Comment by johnnyanmac

5 days ago

to be precise:

>Communities and users that incite violence or that promote hate based on identity or vulnerability will be banned.

is against TOC. You can talk about trans issues and offer reservations. You cannot say "trans people are a mental illness" or "trans are not people". That is clearly promoting hate and has nothing of substance to discuss.

For a more explicit and current example, you can say "I don't think female-affirming trans athletes should be allowed to compete in female oriented divisions of sport. Their testosterone output makes for an unfair advantadge".

That might STILL be removed, not because that comment breaks the rules, but because reddit seems to have a serious problem on the issue and it always devolves to "we need to take men out of women's sports" and then some long chain of people denying trans people of their identity. That's promoting hate. Especially since that is not too far off from what the U.S. president argues.

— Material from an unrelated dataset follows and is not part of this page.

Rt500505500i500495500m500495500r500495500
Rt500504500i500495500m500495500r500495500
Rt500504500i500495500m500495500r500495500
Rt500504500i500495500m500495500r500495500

> You cannot say "trans people are a mental illness" or "trans are not people". That is clearly promoting hate and has nothing of substance to discuss.

You definitelly can. There are plenty of big subreddits with posts like that, whose mods agree with.

> denying trans people of their identity. That's promoting hate.

To be clear: your position is that refusing to see other people as they see themselves, in one specific aspect, is inherently hateful?

That's likely the crux of our disagreement in the other subthread, then.

Either that or you imagine that "denying identity" refers to something else, but I've only ever seen it used in cases that boil down to that. This often gets described as "denying existence", which from my observations conservatives just think is absurd. The entire point is that "identity" refers to self-image, while "existence" refers to what is externally observable.

  • >your position is that refusing to see other people as they see themselves, in one specific aspect, is inherently hateful?

    Yes. That tends to fall under "hate speech":

    >public speech that expresses hate or encourages violence towards a person or group based on something such as race, religion, sex, or sexual orientation

    Denying existence or identity will fall under that curtain either way. That seems to be the interpretation Reddit uses, so your account or community will be banned for breaking its rules, regardless of your interpretation. Both dehumanize, and dehumanization is a one way ticket to denying someone as worthy of the rights humans enjoy.

    • How on earth is it "hate speech" to point out that men who call themselves women aren't actually women? It's a simple statement of fact.

    • > Denying existence or identity

      These are different things (which was most of the point),

      > will fall under that curtain either way

      ... but I fail to see how in either case.

      > Both dehumanize

      I don't see this, either.

      Again, the actual act we refer to is:

      > refusing to see other people as they see themselves, in one specific aspect

      Is there any other aspect of how people see themselves which would lead you to the same conclusion? For example, if I consider myself physically attractive, and others disagree, are they hating me?